Il Giustiziere degli Angeli

Mi suscitano un senso di malessere diffuso le notizie circa la morte di Elisa Claps. Sono passati questi 17 anni nel silenzio e nell’indifferenza di molti e purtroppo non mi stupisce più di tanto il silenzio degli uomini di chiesa che hanno taciuto e chissà da quanto. Vero, non vero, vero, non vero…. in questi anni il sottotetto della chiesa è stato “molto” frequentato sia dai ragazzi dell’associazione Newman (che lì si appartavano in intimità..), sia da altri ma, tra feste, festini,  pulizie e lavori di manutenzione nessuno ha mai “visto il corpo di Elisa”. Ed ora ecco schiarirsi una “verità” scomoda e sconcertante…. a gennaio due donne delle pulizie ritrovano il cadavere ma hanno negato, anche in una intervista TV, fino ad ora! Del ritrovamento avvertono il sacerdote Don Vagno e questi sale fino al tetto e vede con i suoi occhi il corpo mummificato di Elisa! e che fà?? raccoglie gli occhiali, li guarda e li ripone vicino al corpo!! poi, a suo dire, cerca di avvertire Monsignor Superbo ma, non trovandolo subito la COSA GLI PASSA DI MENTE! Una cosa così orribile io non l’avevo mai sentita! Succede che uno trova un cadavere in casa e se ne dimentica?? E quelle due donne delle pulizie? ritrovano un cadavere, avvertono il sacerdote e poi se ne lavano le mani? Una ragazza è stata uccisa, una madre ed una famiglia hanno vissuto il male per 17 lunghi anni e tanti hanno continuato a vivere serenamente conoscendo la sorte di Elisa! E’ una vergognosa pagina italiana che macchia l’esistenza del paese intero!

POTENZA – I PM INTERROGANO I RAGAZZI CHE PARTECIPARONO A UNA FESTA DOPO IL DELITTO

«Presi io gli occhiali della Claps» – Il viceparroco ammette di averli riposti accanto al corpo senza avvisare nessuno.

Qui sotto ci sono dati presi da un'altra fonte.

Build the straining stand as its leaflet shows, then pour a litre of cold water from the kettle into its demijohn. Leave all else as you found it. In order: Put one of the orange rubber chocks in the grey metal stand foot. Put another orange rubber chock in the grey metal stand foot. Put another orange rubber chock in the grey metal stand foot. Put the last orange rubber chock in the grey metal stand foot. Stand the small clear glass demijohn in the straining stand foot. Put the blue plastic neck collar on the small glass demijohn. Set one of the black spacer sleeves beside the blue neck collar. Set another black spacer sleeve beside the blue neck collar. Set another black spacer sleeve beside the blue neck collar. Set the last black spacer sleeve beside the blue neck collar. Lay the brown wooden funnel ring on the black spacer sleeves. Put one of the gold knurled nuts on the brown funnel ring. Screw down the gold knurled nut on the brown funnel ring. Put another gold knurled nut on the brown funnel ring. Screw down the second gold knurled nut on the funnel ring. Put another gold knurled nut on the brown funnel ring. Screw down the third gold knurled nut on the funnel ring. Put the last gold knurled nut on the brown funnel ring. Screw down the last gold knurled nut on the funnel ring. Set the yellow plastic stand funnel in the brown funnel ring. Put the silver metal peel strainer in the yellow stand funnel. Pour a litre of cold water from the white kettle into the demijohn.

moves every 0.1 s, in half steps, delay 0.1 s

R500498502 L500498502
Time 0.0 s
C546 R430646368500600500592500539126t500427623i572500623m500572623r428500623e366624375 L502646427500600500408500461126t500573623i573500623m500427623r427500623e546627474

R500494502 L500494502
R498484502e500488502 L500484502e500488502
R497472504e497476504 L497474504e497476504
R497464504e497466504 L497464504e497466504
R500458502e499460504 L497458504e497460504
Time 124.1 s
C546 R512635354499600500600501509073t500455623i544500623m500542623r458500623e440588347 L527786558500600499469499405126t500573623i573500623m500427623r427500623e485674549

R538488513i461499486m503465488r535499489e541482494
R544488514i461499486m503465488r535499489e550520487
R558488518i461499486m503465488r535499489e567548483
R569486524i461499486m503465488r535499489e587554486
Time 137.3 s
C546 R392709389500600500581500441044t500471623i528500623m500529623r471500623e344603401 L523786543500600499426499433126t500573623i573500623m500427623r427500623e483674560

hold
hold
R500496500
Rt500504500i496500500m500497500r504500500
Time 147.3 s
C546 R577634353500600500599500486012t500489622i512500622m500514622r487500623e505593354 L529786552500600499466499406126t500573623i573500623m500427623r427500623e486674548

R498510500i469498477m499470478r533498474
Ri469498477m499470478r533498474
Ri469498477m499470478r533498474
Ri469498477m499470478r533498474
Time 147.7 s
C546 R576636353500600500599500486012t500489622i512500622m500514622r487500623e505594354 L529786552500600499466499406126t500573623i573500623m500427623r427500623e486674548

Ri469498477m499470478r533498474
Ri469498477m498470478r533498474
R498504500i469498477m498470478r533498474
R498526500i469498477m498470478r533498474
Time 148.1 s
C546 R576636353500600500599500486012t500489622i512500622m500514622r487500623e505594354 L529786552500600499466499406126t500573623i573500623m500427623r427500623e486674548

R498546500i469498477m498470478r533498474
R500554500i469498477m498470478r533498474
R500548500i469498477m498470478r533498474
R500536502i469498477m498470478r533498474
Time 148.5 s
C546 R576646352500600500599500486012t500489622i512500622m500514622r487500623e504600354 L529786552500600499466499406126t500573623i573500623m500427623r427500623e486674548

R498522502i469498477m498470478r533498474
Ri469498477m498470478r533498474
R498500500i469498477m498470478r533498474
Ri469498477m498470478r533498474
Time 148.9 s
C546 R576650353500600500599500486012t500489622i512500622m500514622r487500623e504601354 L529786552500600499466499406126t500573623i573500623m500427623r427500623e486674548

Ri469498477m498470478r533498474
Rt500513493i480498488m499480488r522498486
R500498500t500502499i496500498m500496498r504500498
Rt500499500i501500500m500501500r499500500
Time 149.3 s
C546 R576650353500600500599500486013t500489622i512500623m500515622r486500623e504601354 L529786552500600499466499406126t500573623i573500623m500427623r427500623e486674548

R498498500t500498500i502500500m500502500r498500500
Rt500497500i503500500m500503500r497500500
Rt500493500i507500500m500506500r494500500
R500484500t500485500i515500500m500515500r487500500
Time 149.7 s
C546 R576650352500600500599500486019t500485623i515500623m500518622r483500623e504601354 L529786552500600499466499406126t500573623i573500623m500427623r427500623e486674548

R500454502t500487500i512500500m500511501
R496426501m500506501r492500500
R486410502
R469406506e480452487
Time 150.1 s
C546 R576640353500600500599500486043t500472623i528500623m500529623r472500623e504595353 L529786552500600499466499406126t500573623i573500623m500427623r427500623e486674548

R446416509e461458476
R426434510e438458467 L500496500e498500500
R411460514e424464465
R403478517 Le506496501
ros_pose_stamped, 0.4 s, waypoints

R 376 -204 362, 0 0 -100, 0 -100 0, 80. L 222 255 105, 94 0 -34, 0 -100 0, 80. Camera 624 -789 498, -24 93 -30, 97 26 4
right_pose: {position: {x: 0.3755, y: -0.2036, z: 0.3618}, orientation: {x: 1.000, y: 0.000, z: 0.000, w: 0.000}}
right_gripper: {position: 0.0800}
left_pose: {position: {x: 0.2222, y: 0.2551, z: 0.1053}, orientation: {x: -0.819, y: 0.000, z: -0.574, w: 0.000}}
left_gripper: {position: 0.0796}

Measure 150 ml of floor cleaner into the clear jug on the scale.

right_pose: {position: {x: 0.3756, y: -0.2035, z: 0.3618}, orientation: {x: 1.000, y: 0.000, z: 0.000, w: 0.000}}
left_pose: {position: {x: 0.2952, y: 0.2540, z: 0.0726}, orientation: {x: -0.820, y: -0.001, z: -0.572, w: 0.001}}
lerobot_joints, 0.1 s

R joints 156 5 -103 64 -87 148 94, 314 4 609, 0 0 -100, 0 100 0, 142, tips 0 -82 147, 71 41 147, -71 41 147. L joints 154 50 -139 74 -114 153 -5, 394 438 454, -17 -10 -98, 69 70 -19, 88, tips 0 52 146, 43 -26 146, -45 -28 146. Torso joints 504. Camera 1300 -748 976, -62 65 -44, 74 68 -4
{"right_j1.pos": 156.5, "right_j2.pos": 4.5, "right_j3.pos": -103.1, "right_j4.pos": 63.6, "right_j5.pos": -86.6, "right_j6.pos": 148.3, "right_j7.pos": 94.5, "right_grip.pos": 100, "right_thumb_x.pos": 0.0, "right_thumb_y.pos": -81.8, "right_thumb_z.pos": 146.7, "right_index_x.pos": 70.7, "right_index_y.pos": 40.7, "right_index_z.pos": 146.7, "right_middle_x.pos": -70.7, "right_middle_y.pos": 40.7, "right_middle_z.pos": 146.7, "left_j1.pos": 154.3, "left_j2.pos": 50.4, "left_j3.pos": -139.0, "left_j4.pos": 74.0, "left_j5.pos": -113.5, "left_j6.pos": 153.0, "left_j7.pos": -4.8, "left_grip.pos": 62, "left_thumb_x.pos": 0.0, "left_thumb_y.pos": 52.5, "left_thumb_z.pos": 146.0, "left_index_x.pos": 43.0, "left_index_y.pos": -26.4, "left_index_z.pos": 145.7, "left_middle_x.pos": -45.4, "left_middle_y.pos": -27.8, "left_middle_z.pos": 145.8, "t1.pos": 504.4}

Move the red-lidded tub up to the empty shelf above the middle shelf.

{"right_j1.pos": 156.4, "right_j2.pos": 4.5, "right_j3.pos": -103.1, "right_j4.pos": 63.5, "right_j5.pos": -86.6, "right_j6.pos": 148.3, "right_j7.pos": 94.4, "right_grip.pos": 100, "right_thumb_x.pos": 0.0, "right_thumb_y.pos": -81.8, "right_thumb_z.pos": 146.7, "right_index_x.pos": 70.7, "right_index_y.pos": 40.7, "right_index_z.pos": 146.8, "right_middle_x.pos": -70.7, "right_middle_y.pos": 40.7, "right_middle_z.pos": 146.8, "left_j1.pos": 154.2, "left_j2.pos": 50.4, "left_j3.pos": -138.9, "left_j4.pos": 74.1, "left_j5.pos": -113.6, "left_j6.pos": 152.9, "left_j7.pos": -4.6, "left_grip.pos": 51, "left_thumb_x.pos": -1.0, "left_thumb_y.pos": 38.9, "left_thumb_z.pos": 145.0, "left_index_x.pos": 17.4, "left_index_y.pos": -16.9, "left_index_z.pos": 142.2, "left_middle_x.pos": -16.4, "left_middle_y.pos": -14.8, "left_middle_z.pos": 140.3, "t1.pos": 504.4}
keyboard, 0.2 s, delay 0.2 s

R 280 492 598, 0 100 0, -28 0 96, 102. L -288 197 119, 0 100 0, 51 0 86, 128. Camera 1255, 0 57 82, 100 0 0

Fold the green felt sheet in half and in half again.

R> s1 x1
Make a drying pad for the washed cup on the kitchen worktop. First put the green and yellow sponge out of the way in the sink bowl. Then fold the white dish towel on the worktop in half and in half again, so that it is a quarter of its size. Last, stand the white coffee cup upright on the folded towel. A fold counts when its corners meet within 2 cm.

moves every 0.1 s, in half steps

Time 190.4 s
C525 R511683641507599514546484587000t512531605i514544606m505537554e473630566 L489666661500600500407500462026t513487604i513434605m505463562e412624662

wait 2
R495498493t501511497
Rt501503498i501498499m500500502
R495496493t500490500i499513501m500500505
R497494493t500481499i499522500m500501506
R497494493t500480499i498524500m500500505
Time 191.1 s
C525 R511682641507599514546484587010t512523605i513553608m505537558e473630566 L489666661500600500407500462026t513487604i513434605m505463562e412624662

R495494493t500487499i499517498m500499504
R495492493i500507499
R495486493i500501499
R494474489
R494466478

POTENZA — Il vice parroco della chiesa della Santissima Trinità di Potenza, il brasiliano don Vagno, lo scorso fine gennaio (quindi 40 giorni prima del ritrovamento ufficiale), dopo essere stato informato dalle due donne delle pulizie Margherita Santarsiero e sua figlia Annalisa Lo Vito, della presenza di un cadavere nell’abbaino della chiesa, decise di controllare personalmente quella notizia. Si precipitò sopra e vicino a quei resti scorse un paio di occhiali. Li prese, li guardò e poi li ripose vicino al cadavere. Senza interrogarsi più di tanto. Di quel ritrovamento don Vagno non fece cenno con nessuno. Quando la polizia l’ha interrogato, si affrettò a sostenere che avrebbe voluto informare monsignor Agostino Superbo, vescovo di Potenza, ma dopo qualche tentativo per rintracciarlo, la cosa gli passò di mente. Se l’assassino di Elisa Claps dopo aver ucciso la ragazza, ha nascosto il corpo nell’abbaino della chiesa della Santissima Trinità di Potenza, dove è stato scoperto lo scorso 17 marzo, in molti in questi dodici anni avrebbero potuto scorgere quel cadavere. La polizia ipotizza, infatti, anche alla luce dei primi risultati tecnici, che quel luogo è stato a lungo frequentato, anche dopo l’omicidio. Addirittura dopo la scomparsa di Elisa, proprio sul terrazzo che si trova attaccato al luogo dove sono stati trovati i suoi resti, c’è stata una festa. L’avrebbero confermato ai magistrati di Salerno alcuni ragazzi che all’epoca frequentavano il centro Newman.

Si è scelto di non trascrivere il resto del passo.